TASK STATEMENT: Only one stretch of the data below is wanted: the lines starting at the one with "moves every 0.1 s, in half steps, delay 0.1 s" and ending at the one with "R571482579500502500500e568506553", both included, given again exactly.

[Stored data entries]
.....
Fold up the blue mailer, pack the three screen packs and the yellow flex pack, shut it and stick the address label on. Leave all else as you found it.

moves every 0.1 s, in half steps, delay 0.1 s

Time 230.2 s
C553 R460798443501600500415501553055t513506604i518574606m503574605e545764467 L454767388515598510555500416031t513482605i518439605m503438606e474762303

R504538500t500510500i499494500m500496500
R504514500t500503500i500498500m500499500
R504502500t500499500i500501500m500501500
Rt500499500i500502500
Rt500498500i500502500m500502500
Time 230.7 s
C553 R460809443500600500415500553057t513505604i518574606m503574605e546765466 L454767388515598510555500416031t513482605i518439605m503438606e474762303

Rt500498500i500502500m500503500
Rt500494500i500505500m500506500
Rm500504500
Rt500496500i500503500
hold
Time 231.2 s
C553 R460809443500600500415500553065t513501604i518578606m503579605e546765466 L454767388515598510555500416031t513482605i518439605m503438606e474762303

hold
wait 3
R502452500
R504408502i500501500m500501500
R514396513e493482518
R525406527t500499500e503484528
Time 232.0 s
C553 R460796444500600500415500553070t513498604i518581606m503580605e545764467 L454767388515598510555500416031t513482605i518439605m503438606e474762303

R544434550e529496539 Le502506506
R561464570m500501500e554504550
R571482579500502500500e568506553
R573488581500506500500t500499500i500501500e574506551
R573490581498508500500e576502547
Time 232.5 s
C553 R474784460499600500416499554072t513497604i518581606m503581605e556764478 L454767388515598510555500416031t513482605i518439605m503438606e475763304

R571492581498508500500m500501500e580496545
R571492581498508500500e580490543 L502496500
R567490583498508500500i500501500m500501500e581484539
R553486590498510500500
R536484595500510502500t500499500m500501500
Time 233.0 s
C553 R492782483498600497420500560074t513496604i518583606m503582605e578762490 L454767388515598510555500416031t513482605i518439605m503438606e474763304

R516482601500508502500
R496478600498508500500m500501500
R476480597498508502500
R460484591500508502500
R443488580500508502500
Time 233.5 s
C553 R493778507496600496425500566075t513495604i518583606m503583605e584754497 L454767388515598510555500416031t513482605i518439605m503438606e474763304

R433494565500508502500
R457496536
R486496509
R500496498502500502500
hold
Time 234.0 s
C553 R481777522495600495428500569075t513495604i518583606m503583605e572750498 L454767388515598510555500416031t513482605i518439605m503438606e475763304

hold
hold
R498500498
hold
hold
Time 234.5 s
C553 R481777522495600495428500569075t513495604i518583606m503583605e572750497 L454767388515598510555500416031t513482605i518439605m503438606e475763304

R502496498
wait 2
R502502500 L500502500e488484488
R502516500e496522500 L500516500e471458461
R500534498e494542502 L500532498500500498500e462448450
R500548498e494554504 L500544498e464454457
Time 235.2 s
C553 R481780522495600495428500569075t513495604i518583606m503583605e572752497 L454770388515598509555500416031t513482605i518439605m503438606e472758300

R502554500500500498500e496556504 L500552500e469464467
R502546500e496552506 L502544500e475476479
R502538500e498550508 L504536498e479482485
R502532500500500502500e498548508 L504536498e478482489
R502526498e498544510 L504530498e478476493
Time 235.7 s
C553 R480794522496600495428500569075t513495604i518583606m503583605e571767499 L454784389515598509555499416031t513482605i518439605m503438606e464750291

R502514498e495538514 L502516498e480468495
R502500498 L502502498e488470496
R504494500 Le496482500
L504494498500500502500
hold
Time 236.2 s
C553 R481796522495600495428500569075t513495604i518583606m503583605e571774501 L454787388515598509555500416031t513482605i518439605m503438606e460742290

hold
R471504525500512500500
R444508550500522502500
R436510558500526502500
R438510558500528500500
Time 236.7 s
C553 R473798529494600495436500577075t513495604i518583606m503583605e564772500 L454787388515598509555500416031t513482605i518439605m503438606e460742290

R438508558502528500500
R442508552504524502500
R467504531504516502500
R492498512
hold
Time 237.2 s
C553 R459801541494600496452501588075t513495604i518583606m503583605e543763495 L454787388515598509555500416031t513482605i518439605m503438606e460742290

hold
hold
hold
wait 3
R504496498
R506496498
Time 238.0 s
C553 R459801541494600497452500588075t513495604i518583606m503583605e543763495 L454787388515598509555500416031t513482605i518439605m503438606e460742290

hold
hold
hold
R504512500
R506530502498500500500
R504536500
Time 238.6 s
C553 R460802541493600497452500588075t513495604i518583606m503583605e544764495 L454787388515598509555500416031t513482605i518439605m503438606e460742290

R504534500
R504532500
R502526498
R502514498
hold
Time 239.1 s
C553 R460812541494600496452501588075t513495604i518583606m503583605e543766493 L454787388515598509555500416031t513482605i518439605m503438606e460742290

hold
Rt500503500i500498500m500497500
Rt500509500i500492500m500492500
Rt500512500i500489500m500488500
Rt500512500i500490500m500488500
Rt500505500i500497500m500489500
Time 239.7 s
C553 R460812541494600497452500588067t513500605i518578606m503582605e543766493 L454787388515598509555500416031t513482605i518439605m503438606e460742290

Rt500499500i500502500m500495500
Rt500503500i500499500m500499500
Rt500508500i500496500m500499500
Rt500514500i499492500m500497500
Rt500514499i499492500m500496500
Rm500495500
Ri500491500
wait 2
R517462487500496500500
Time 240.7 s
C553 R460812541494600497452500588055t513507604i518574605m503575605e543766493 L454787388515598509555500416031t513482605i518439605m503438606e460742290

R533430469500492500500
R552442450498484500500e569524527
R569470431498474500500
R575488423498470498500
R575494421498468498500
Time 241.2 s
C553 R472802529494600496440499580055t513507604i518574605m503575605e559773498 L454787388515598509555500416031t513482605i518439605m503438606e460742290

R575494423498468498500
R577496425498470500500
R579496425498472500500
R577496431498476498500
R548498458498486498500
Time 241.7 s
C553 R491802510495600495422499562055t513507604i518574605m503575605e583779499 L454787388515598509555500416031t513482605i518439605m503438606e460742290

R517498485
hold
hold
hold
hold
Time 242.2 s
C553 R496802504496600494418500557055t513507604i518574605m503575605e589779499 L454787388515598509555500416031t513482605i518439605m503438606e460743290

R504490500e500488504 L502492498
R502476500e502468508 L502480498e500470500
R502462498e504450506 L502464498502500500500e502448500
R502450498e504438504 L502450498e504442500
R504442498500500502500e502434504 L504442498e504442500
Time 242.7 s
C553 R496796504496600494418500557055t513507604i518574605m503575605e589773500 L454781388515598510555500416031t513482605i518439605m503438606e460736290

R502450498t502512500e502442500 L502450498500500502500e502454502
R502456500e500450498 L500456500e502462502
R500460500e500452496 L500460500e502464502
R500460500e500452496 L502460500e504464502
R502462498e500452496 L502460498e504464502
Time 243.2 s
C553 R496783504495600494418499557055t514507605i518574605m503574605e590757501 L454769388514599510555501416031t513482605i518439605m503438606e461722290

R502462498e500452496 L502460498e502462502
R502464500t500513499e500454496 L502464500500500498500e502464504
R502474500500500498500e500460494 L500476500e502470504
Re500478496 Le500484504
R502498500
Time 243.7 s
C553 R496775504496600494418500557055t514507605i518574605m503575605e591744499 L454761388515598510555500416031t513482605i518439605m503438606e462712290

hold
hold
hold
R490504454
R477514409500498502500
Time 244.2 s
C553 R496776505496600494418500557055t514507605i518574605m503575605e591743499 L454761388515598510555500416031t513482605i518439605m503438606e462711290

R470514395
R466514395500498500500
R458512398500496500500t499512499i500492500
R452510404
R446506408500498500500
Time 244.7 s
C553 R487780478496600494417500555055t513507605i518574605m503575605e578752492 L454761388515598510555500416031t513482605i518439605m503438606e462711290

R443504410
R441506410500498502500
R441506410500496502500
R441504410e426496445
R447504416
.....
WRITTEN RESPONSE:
moves every 0.1 s, in half steps, delay 0.1 s

Time 230.2 s
C553 R460798443501600500415501553055t513506604i518574606m503574605e545764467 L454767388515598510555500416031t513482605i518439605m503438606e474762303

R504538500t500510500i499494500m500496500
R504514500t500503500i500498500m500499500
R504502500t500499500i500501500m500501500
Rt500499500i500502500
Rt500498500i500502500m500502500
Time 230.7 s
C553 R460809443500600500415500553057t513505604i518574606m503574605e546765466 L454767388515598510555500416031t513482605i518439605m503438606e474762303

Rt500498500i500502500m500503500
Rt500494500i500505500m500506500
Rm500504500
Rt500496500i500503500
hold
Time 231.2 s
C553 R460809443500600500415500553065t513501604i518578606m503579605e546765466 L454767388515598510555500416031t513482605i518439605m503438606e474762303

hold
wait 3
R502452500
R504408502i500501500m500501500
R514396513e493482518
R525406527t500499500e503484528
Time 232.0 s
C553 R460796444500600500415500553070t513498604i518581606m503580605e545764467 L454767388515598510555500416031t513482605i518439605m503438606e474762303

R544434550e529496539 Le502506506
R561464570m500501500e554504550
R571482579500502500500e568506553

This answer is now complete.